Fünf Sterne ohne Grillo
Gründer verlässt die M5S / Deren Spitzenkandidat Luca Di Maio will aber weitermachen
Es war ein langer Abschied. Seit dem Tod seines Freundes und Mitbegründers der Bewegung 5 Sterne (M5S), Gianroberto Casaleggio, im Februar 2016 hat sich ein Spalt zwischen dem Kabarettisten Beppe Grillo und den Sternen aufgetan. Zu offensichtlich waren die Gegensätze zwischen Grillo und Casaleggios Sohn und Nachfolger Davide.
Nun hat der Komiker einen Schlussstrich gezogen und tritt wieder mit einem eigenen Internetportal an die Öffentlichkeit. »Ich kann nicht immer der Referent für eure Zukunft sein, gestaltet sie selbst«, zog Grillo sein Fazit. Luca Di Maio, Spitzenkandidat von M5S bei den bevorstehenden Parlamentswahlen, gibt sich optimistisch. »Grillo hat die Bewegung initiiert, doch jetzt sind wir stark, stehen auf eigenen Beinen und gehen unseren Weg.« Dies sei kein »Vatermord«, sondern die selbstbewusste Einschätzung einer politischen Bewegung, die eine große Wählerschaft hinter sich weiß, so Di Maio in einem Fernsehinterview.
Differenzen zwischen Grillo und der Internetfirma Casaleggio Associati hatten sich bereits seit längerem abgezeichnet. Davide hatte eigene Intentionen zum Webauftritt, die nicht immer korrekt verliefen: Im Jahre 2016 wurde der Blog der Sterne beschuldigt, Falschinformationen ins Netz zu setzen, um politische Inhalte zu verkaufen. Dies, so Kritiker, vertrage sich nicht mit der ursprünglich propagierten Basisdemokratie im Netz. Auch dieser Vorwürfe wegen hatte sich Grillo immer weiter von der immerhin unter seinem Namen propagierten Seite zurückgezogen. Die nun erfolgte Trennung war die folgerichtige Konsequenz. Di Maio, der sich als der »politische Führer« der Bewegung bezeichnet hat, muss nun beweisen, ob er die Wählerschaft, die in der Vergangenheit M5S zu beachtlichen Erfolgen verholfen hatte, auch für den 4. März binden kann.
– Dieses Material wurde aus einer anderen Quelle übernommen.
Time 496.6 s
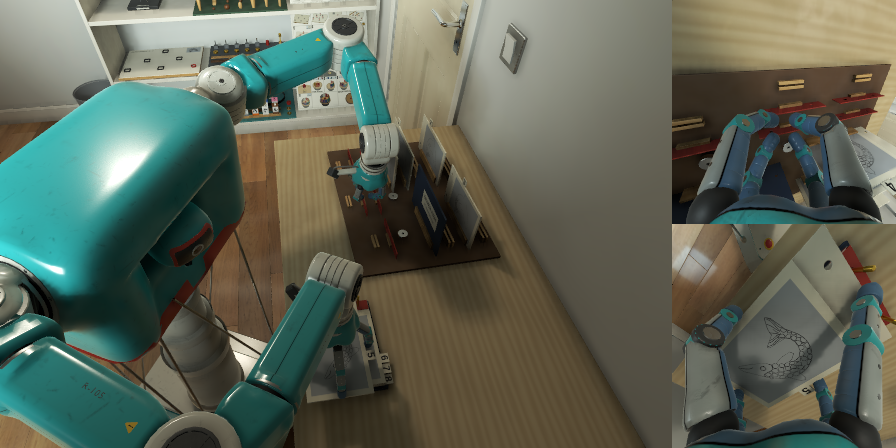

Es soll alles wieder so werden, wie es war, erklärt Beppe Grillo auf seinem neuen Internet-Blog. »Ich starte ein außerordentliches Abenteuer der Visionen, unter den Menschen, unter Künstlern und Wissenschaftlern, mit Ideen, die die Menschen vorwärtsbringen können.« Zu diesem Zweck sollen namhafte Autoren wie Nobelpreisträger Muhammad Yunus, Joseph Stiglitz und Dario Fo auf der neuen Webseite publizieren. Mit anderen Nobelpreisträgern will der Kabarettist und Blogger Grillo Interviews führen.
»Ich bin müde des ewigen Meinungsstreits, der ewigen Meinungsäußerungen. Ja, jeder hat ein Recht auf Meinung, aber jeder hat auch ein Recht auf Fakten«, erklärt Grillo mit einem Seitenhieb auf veröffentlichte Falschinformationen.
Grillo hatte sich nie um ein politisches Amt beworben, und dies nicht nur des Severino-Gesetzes wegen, dass Vorbestraften (in Grillos Fall wegen eines Verkehrsdelikts) öffentliche Ämter verbietet. Der Kabarettist verachtet die die Berufspolitiker, die nur zu ihrem eigenen Wohl und Ansehen ihr Metier ausübten.
In den kommenden Wochen wird sich zeigen, ob der von Luca Di Maio verkündete Optimismus ausreicht, die Wähler zu binden. Schwierigkeiten, die die M5S-Bürgermeisterinnen in Rom und Turin haben, lassen zweifeln, ob die Bewegung wirklich regierungsfähig ist. Genau dies aber braucht Italien nach den Wahlen Anfang März.